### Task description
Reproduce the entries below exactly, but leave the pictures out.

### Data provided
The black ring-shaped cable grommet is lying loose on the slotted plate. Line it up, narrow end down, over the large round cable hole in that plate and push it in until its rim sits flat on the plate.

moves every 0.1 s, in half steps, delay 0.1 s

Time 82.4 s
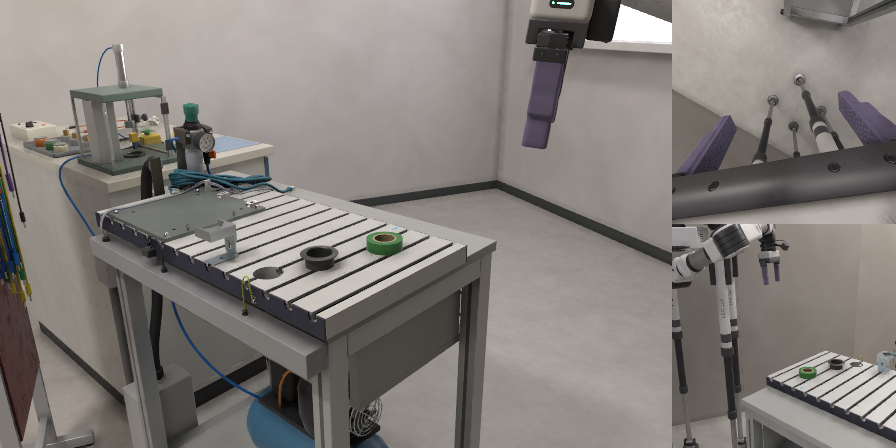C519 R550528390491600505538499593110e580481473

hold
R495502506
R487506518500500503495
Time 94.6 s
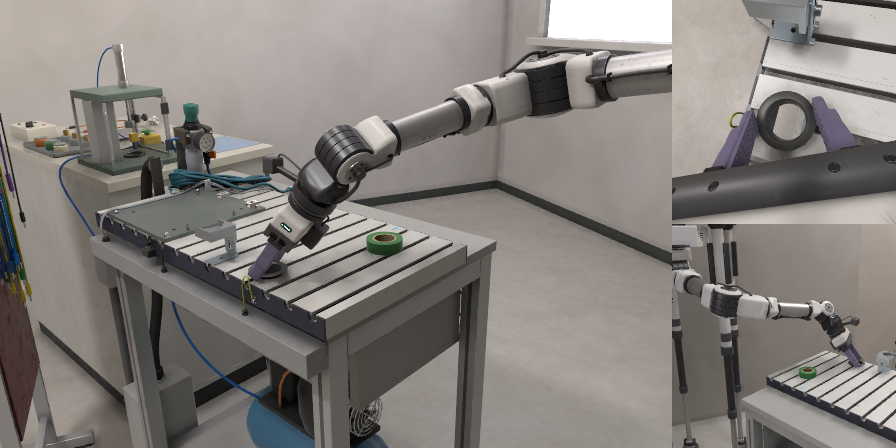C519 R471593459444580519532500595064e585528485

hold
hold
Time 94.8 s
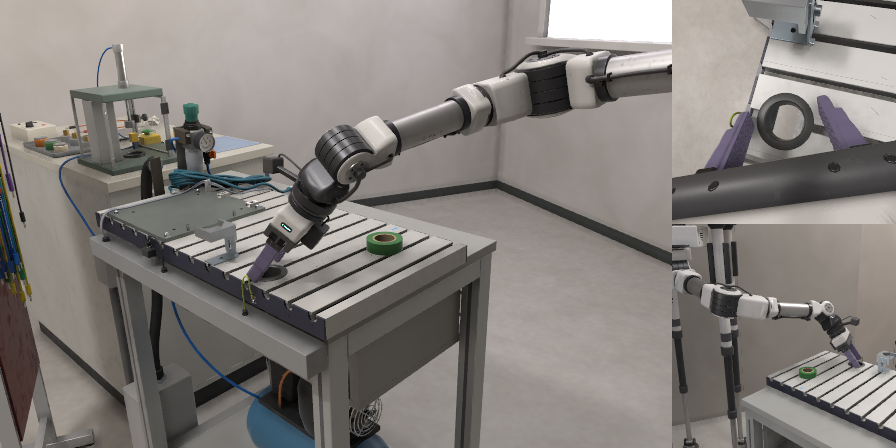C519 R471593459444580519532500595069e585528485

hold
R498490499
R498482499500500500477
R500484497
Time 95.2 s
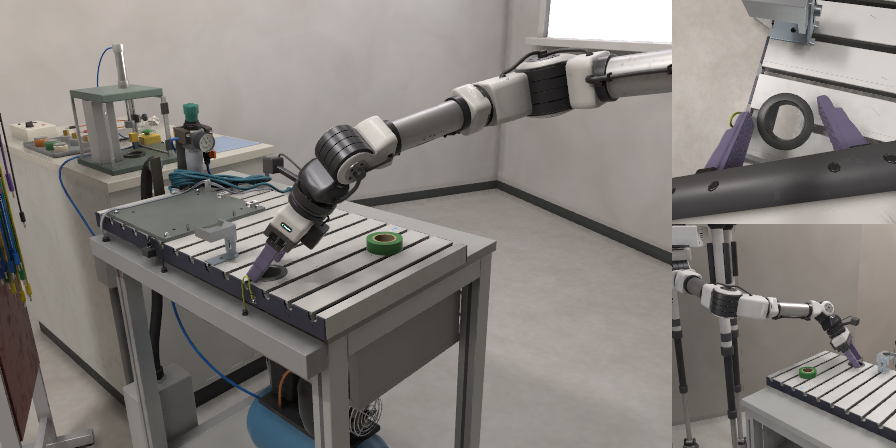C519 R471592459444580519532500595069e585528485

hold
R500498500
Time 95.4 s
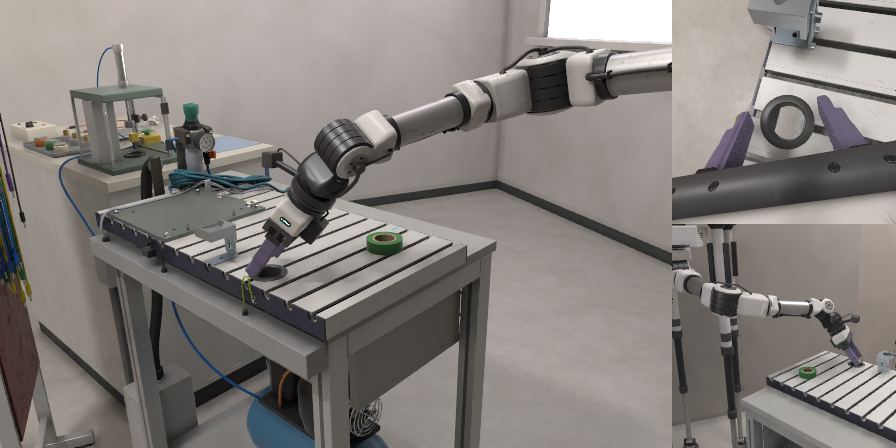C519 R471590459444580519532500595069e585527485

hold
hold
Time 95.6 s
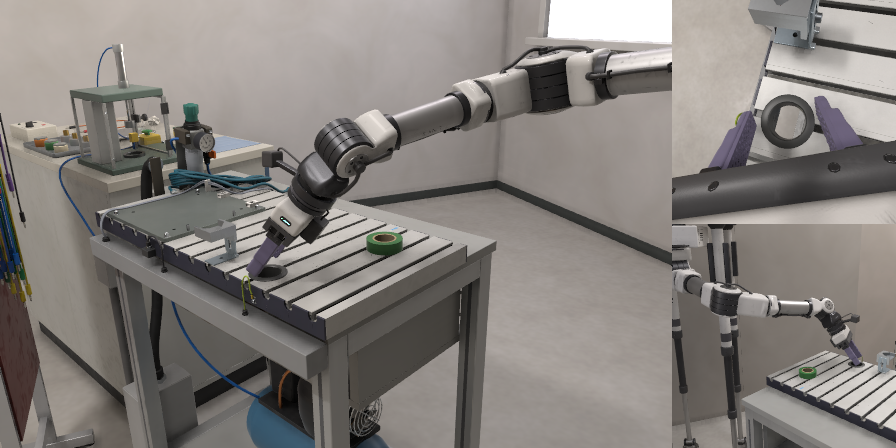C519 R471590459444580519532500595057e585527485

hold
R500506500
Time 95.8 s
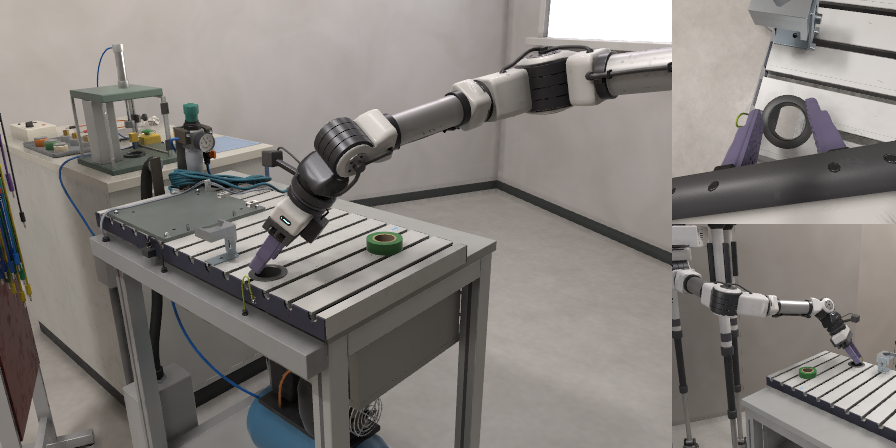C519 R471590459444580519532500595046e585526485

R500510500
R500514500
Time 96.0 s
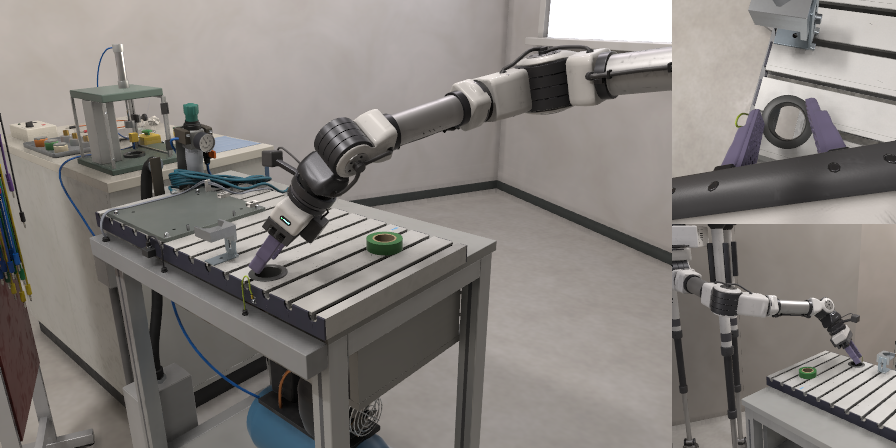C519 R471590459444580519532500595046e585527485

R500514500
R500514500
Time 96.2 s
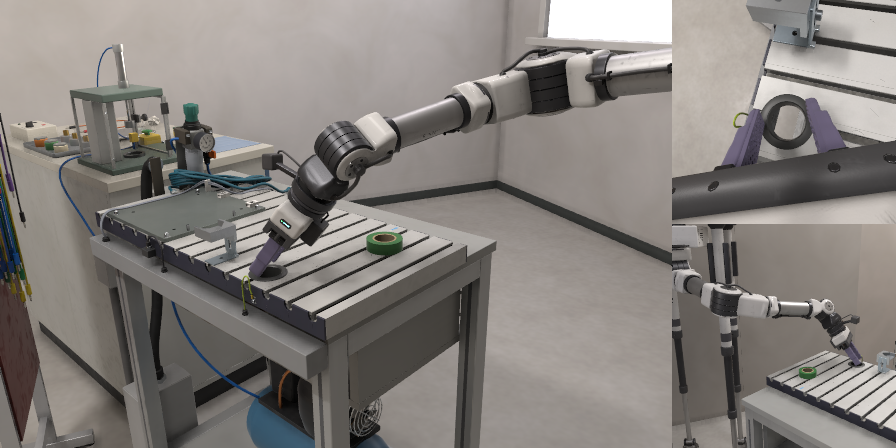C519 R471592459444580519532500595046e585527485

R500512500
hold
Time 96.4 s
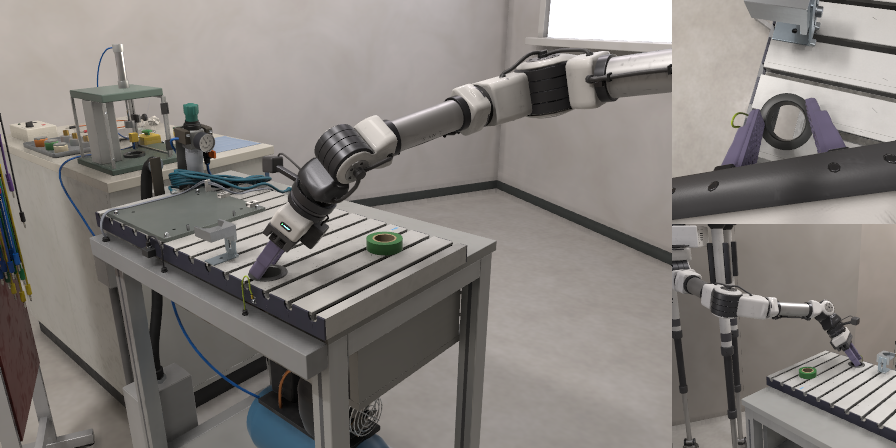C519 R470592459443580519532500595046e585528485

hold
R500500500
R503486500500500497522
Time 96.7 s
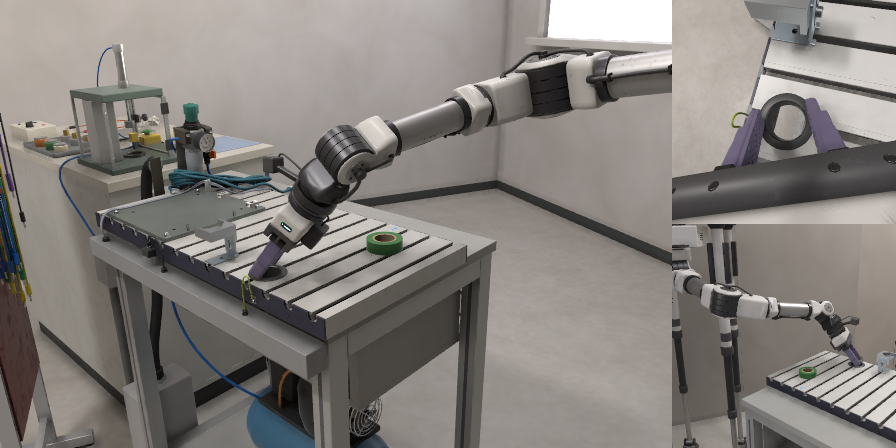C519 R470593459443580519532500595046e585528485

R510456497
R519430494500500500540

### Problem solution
The black ring-shaped cable grommet is lying loose on the slotted plate. Line it up, narrow end down, over the large round cable hole in that plate and push it in until its rim sits flat on the plate.

moves every 0.1 s, in half steps, delay 0.1 s

Time 82.4 s
C519 R550528390491600505538499593110e580481473

hold
R495502506
R487506518500500503495
Time 94.6 s
C519 R471593459444580519532500595064e585528485

hold
hold
Time 94.8 s
C519 R471593459444580519532500595069e585528485

hold
R498490499
R498482499500500500477
R500484497
Time 95.2 s
C519 R471592459444580519532500595069e585528485

hold
R500498500
Time 95.4 s
C519 R471590459444580519532500595069e585527485

hold
hold
Time 95.6 s
C519 R471590459444580519532500595057e585527485

hold
R500506500
Time 95.8 s
C519 R471590459444580519532500595046e585526485

R500510500
R500514500
Time 96.0 s
C519 R471590459444580519532500595046e585527485

R500514500
R500514500
Time 96.2 s
C519 R471592459444580519532500595046e585527485

R500512500
hold
Time 96.4 s
C519 R470592459443580519532500595046e585528485

hold
R500500500
R503486500500500497522
Time 96.7 s
C519 R470593459443580519532500595046e585528485

R510456497
R519430494500500500540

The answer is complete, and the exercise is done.